Она занялась рассматриванием иллюстраций, а Ева поднялась уходить, потому что условилась со своим отцом съездить на выставку новых изобретений. Когда она прощалась, вошла сиделка и сообщила, что по телефону спрашивает Детрей: может ли он заехать.
– Ах, Детрей, – сказала Ева, – я скажу ему сама, что ты велишь, Джесси?
– Тогда скажи, пожалуйста, что я его жду к вечеру, когда будет не так жарко; вечером мне немного легче.
– Отлично. Конечно, его визит будет не долог, так что ты не устанешь.
– Почему ты так жестока к этому человеку?
– Инородное тело, Джесси. Всякий офицер напоминает мне точку, поставленную самодовольной рукой.
– А ты напоминаешь мне запятую, со своими…
– Мерси. Но шляпу может найти любой прохожий.
– … со своими глупостями, – договорила Джесси. – А также помни, что доктор запретил меня волновать.
– С этого бы ты и начала.
Ева повернулась идти, но Джесси поманила ее к себе и, быстро обняв, поцеловала в нос.
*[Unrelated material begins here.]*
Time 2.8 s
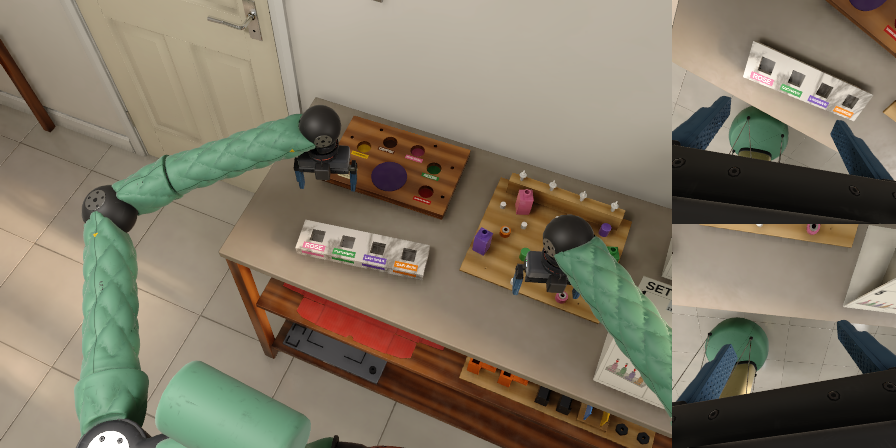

– Не сердись, Ева. Я виновата.
– На тебя, конечно, трудно сердиться; однако он ждет. Прощай и лежи спокойно. Я приеду не раньше трех; между тремя и четырьмя. Затем Ева прошла к телефону и сказала:
– Здравствуйте, Детрей. Что хорошего? У телефона Ева Страттон. Детрей очнулся от размышлений и ответил, что ничего нет ни хорошего, ни плохого, а затем осведомился о состоянии здоровья Джермены Тренган.
– С Джесси странное, и ей довольно плохо. Вы можете заехать; ей передано, и она будет рада вас видеть. От четырех до пяти; но я предупреждаю, что ей нельзя утомляться и есть конфеты.